The big thing about that traveling job is what you do with the other three days of the week. If you come home exhausted and desperate to quietly unwind without your wife and kids pestering you then it'll be a nightmare for your family. If you come home ready to dive into family life 100% then it'll be fine.

Think about routines that you can do with your two-year-old to make that time away valuable even though you're not there. Like, can you son (with the help of your wife) start a log where they note the important things that happened each day while you were gone, and then the two of you go over it together when you get back?

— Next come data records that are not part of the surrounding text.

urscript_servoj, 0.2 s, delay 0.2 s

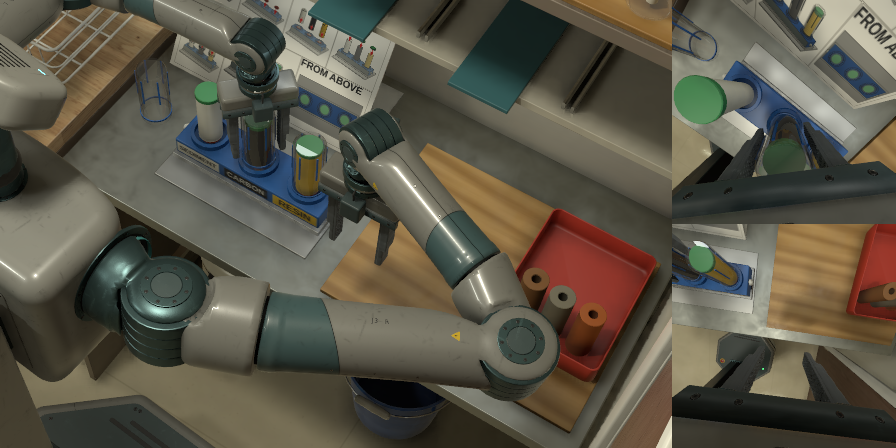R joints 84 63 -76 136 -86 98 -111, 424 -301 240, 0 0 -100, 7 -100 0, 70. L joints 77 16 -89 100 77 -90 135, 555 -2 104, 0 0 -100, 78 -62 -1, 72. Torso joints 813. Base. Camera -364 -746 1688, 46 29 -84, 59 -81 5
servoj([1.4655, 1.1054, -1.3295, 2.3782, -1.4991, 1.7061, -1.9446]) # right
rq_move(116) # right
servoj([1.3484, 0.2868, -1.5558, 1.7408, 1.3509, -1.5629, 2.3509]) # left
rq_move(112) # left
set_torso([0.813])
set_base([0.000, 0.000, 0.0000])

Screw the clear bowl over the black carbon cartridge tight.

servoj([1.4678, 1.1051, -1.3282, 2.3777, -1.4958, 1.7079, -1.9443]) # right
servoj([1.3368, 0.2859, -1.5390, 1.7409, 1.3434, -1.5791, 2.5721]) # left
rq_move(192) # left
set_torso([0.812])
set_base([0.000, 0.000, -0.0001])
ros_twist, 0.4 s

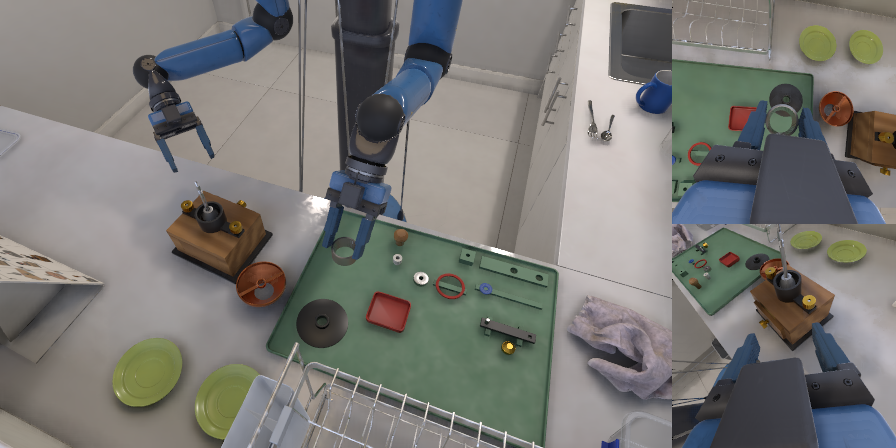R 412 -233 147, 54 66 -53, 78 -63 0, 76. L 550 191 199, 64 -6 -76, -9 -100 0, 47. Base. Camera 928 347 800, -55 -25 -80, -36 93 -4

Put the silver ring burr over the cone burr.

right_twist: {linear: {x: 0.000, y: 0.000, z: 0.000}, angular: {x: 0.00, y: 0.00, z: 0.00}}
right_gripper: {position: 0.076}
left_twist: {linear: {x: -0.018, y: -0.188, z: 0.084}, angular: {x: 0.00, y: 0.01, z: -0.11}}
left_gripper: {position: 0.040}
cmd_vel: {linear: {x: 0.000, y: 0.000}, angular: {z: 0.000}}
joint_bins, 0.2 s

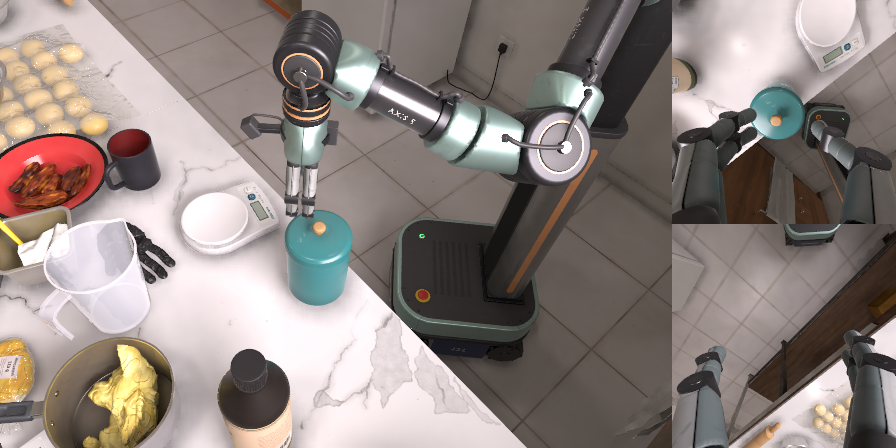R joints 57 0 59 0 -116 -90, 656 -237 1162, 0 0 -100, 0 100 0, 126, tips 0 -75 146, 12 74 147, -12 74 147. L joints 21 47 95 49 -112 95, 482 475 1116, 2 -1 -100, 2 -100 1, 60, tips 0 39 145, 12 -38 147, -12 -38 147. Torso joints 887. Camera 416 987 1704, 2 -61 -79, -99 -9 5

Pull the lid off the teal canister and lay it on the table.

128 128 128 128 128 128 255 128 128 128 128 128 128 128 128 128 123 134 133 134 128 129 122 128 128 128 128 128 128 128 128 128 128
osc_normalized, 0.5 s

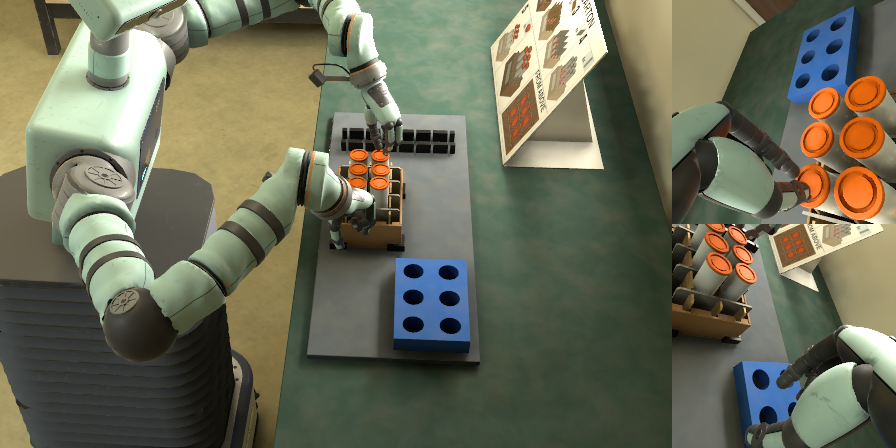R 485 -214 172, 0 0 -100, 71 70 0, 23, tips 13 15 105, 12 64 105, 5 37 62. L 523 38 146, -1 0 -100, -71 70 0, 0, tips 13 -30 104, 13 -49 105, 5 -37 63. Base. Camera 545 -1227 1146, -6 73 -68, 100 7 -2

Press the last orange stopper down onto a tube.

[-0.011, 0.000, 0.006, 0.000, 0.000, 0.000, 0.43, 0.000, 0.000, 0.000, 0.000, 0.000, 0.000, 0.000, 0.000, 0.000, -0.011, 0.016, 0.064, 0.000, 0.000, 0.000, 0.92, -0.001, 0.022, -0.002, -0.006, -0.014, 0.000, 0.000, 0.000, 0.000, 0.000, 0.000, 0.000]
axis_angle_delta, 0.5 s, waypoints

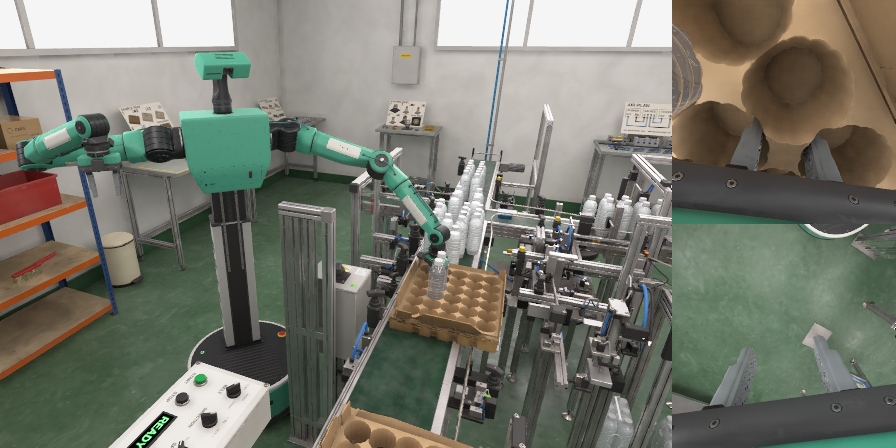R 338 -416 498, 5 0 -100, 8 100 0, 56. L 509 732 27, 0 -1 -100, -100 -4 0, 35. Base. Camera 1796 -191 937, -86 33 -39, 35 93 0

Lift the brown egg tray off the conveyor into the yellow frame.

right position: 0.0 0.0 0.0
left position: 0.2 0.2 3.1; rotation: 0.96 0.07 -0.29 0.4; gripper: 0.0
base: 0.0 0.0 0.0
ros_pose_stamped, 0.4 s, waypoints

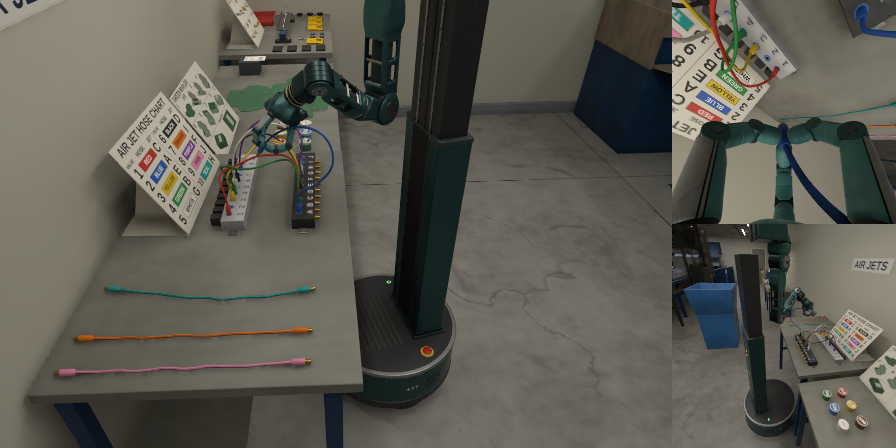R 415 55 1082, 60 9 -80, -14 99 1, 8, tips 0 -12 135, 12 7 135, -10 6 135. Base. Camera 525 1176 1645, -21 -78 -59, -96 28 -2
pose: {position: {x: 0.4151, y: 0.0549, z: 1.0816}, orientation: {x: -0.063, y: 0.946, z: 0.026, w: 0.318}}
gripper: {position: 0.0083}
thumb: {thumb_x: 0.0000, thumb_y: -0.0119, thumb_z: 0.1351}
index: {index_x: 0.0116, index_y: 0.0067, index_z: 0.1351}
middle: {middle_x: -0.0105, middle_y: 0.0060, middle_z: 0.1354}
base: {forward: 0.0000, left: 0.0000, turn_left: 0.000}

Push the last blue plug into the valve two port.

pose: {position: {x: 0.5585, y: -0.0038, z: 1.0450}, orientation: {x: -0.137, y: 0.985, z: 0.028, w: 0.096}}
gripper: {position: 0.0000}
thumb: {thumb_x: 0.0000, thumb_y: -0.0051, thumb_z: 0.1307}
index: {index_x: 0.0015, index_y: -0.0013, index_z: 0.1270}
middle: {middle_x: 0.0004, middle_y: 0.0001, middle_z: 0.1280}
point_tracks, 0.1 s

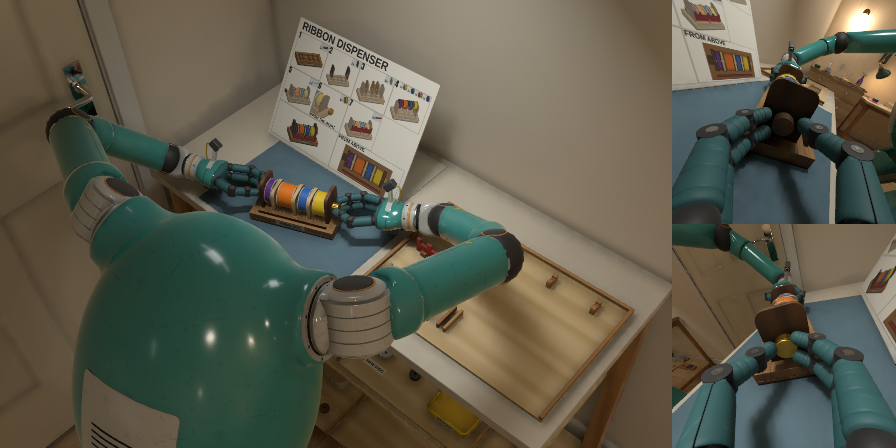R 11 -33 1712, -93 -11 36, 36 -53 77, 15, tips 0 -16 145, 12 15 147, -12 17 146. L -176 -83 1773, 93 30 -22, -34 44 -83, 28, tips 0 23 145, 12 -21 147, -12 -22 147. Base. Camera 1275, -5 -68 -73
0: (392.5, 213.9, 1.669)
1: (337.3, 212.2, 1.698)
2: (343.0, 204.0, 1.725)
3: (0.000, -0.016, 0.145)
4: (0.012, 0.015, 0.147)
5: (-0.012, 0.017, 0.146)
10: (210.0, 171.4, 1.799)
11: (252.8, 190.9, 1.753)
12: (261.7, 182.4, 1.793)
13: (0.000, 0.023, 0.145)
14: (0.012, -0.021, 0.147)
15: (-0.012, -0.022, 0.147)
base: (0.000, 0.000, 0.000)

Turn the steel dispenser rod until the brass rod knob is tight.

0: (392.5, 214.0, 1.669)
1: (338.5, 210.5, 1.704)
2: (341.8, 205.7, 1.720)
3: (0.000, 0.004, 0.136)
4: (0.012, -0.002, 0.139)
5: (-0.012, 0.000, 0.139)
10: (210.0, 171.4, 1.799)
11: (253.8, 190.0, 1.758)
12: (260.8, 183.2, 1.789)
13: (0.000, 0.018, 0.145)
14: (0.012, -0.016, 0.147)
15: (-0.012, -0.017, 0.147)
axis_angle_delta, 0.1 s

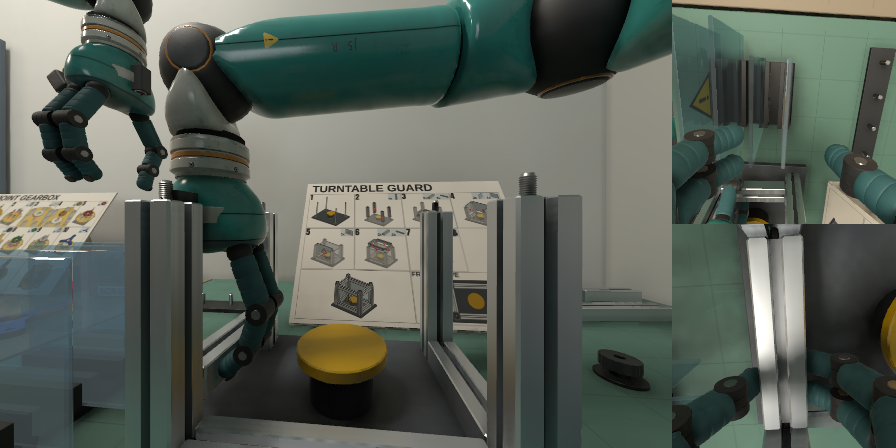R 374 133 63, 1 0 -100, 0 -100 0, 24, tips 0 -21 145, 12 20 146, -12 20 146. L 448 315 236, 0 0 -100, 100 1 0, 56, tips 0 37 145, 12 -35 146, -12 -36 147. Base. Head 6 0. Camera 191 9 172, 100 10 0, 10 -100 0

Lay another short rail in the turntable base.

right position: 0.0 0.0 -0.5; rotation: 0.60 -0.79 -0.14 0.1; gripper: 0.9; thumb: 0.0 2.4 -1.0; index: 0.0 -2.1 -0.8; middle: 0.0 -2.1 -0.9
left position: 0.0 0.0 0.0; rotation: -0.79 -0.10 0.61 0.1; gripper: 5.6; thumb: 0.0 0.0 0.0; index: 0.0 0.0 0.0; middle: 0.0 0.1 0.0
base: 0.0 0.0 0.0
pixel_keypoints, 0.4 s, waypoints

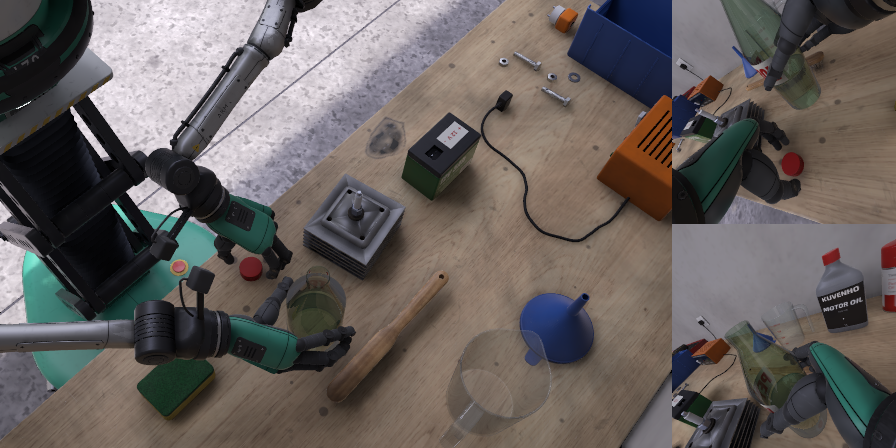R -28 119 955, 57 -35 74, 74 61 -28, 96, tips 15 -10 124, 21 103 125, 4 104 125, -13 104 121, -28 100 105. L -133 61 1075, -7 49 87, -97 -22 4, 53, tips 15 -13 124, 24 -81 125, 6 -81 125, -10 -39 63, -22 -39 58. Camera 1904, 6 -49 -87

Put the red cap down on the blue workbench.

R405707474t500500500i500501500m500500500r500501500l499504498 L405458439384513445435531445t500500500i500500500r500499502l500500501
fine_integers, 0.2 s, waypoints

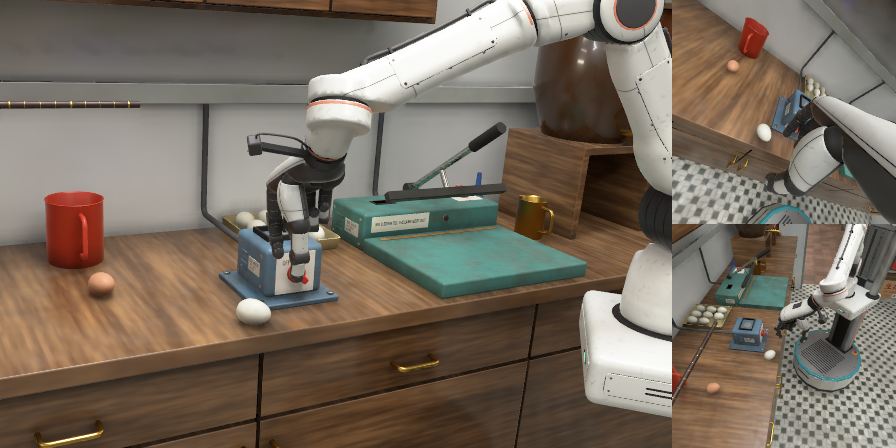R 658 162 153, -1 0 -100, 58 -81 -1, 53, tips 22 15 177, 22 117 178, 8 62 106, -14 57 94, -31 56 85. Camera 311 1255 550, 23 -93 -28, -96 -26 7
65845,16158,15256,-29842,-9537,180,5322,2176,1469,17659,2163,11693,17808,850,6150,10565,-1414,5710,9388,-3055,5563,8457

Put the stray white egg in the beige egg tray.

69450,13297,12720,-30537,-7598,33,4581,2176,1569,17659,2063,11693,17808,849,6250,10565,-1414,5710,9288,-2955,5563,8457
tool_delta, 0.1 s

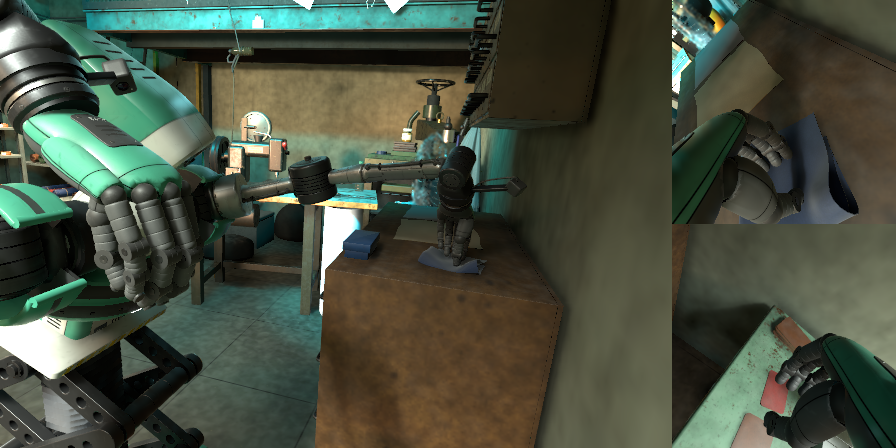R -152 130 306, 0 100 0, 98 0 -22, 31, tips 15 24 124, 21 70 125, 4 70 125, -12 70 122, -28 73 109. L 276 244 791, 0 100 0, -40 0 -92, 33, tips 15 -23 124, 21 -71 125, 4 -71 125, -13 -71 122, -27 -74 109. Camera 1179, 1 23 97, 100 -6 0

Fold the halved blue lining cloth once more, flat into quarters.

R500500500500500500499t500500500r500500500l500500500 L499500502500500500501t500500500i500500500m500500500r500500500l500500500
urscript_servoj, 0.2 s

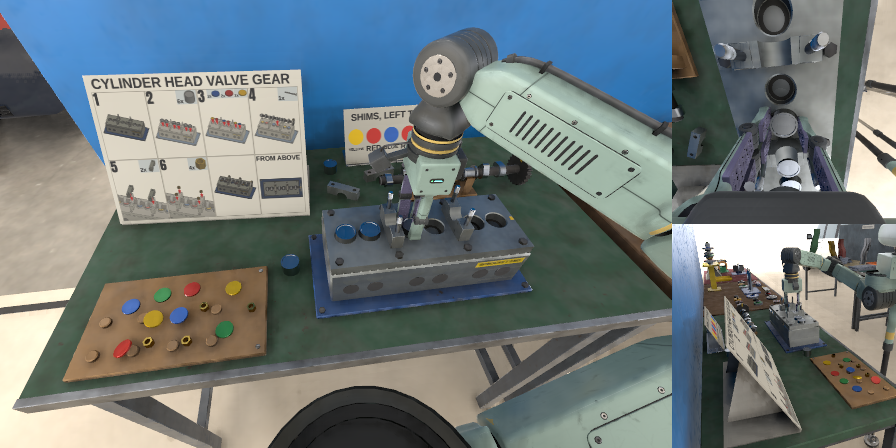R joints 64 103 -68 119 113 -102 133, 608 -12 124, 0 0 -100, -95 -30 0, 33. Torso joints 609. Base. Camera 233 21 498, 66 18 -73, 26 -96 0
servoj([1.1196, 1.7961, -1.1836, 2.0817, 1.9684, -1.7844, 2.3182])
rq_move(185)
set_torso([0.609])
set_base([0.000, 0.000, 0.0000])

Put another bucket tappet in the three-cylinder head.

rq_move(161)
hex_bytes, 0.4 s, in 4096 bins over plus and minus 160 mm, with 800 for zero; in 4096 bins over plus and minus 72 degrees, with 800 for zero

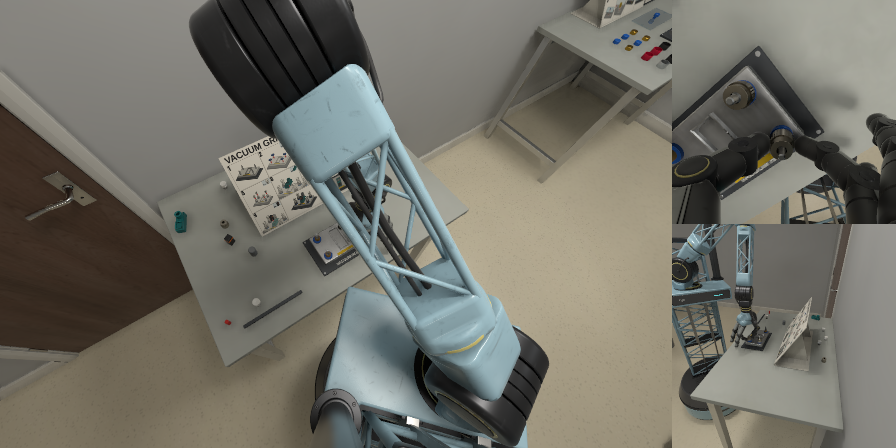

Or can you always manage to phone in the morning at a specific time, or in the evening before his bedtime?
posted by BlahLaLa at 9:40 AM on March 8, 2011


>>I can safely assume that I wont have much quality time for my family for several months

sooo...If I'm reading the above line correctly...you can take a job that spells out you won't be there, abut she gets to keep the location and be around friends. Or you can take a job that, present or not, will prettymuch guarantee you are mentally checked out/unavailable to her, while putting her in a place she doesn't like, removed from her support network.

Option 1 seems like a guaranteed lose for your wife.

Go with Option 2, the travelling job. It's an adjustment, but you'll face it with a better attitude, and so will your spouse. And if I haven't mentioned Baby Anonymous, it's because of this: The #1 determiner of how your bunchkin does with either change is going to be determined by the attitude & state of mind of his primary caretaker --your wife.
posted by Ys at 10:23 AM on March 8, 2011 [2 favorites]


It has been my experience that a move to city you do not like will not turn out well. Cannot say how the travel will affect little anonymous, but I am convinced to this day that the beginning of the end of my marriage was when we moved to a city for work that my then wife was not happy about at all. (Kids adapted very well to new locale. Wife, not so much. Me? I live anywhere.)
posted by JohnnyGunn at 11:30 AM on March 8, 2011 [1 favorite]


It doesn't sound like you will be spending a lot of quality time with your family with either job here. And as Ys said, it's a guaranteed loss for your wife if you do option one.
posted by jenfullmoon at 12:43 PM on March 8, 2011


My dad did 4 days at work / 3 days at home for most of my life. I never had an issue with it. The nice thing was he had the weekend totally free, so I had plenty of time with him overall. Of course, I don't really remember what I thought about this at a realy young age, but he and I still have a great relationship so it didn't scar me or anhing.